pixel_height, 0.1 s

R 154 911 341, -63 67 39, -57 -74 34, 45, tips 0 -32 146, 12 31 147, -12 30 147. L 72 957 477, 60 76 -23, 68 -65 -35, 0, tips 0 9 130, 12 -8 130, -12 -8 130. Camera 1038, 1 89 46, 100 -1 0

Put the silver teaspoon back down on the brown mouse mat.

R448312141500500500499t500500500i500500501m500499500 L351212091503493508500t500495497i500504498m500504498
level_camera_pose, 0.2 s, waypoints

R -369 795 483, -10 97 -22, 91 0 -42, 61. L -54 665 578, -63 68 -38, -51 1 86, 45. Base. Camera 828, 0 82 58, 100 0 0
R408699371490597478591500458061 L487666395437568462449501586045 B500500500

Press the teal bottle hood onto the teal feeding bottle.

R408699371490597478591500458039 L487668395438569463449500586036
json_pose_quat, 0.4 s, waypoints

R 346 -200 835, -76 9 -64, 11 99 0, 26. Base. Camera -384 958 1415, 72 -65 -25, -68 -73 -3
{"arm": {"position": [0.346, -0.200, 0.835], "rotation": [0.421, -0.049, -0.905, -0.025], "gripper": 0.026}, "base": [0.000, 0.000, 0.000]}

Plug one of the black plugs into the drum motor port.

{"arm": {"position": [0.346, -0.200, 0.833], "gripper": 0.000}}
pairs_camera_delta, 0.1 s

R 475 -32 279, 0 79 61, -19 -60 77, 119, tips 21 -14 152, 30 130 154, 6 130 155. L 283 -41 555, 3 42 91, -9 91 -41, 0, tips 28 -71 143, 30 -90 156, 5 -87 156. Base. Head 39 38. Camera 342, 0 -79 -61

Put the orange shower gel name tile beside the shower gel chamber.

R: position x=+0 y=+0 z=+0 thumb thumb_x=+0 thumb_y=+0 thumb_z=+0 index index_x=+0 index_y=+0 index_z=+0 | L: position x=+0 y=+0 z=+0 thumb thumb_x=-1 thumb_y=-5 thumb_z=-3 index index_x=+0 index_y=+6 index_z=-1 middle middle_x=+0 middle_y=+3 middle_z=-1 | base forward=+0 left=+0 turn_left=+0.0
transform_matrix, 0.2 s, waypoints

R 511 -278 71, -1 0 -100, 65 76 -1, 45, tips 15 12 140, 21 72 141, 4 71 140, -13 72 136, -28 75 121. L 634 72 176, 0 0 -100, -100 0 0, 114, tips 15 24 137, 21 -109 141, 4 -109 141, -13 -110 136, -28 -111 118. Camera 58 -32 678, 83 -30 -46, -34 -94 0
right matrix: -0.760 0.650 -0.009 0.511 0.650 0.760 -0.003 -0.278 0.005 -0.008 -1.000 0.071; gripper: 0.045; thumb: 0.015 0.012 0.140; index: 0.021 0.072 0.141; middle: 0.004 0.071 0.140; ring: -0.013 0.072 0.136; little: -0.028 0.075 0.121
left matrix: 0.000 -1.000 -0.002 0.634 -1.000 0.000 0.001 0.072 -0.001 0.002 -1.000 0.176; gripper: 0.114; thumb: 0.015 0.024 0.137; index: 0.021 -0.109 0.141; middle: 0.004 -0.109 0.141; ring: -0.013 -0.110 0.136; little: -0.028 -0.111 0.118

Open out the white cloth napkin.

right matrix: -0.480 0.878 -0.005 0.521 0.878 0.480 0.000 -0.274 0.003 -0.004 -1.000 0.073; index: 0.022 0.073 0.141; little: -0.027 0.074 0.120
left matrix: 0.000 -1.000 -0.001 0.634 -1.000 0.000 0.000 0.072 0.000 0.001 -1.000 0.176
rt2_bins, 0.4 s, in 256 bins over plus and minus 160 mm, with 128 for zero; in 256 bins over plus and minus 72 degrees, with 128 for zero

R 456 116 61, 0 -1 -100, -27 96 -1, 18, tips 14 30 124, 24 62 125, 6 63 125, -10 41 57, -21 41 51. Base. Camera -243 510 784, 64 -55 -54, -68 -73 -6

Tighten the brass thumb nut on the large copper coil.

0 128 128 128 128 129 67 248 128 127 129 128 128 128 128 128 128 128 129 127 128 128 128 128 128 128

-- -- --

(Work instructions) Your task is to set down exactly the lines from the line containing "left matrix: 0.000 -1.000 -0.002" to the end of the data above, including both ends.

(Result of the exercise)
left matrix: 0.000 -1.000 -0.002 0.634 -1.000 0.000 0.001 0.072 -0.001 0.002 -1.000 0.176; gripper: 0.114; thumb: 0.015 0.024 0.137; index: 0.021 -0.109 0.141; middle: 0.004 -0.109 0.141; ring: -0.013 -0.110 0.136; little: -0.028 -0.111 0.118

Open out the white cloth napkin.

right matrix: -0.480 0.878 -0.005 0.521 0.878 0.480 0.000 -0.274 0.003 -0.004 -1.000 0.073; index: 0.022 0.073 0.141; little: -0.027 0.074 0.120
left matrix: 0.000 -1.000 -0.001 0.634 -1.000 0.000 0.000 0.072 0.000 0.001 -1.000 0.176
rt2_bins, 0.4 s, in 256 bins over plus and minus 160 mm, with 128 for zero; in 256 bins over plus and minus 72 degrees, with 128 for zero

R 456 116 61, 0 -1 -100, -27 96 -1, 18, tips 14 30 124, 24 62 125, 6 63 125, -10 41 57, -21 41 51. Base. Camera -243 510 784, 64 -55 -54, -68 -73 -6

Tighten the brass thumb nut on the large copper coil.

0 128 128 128 128 129 67 248 128 127 129 128 128 128 128 128 128 128 129 127 128 128 128 128 128 128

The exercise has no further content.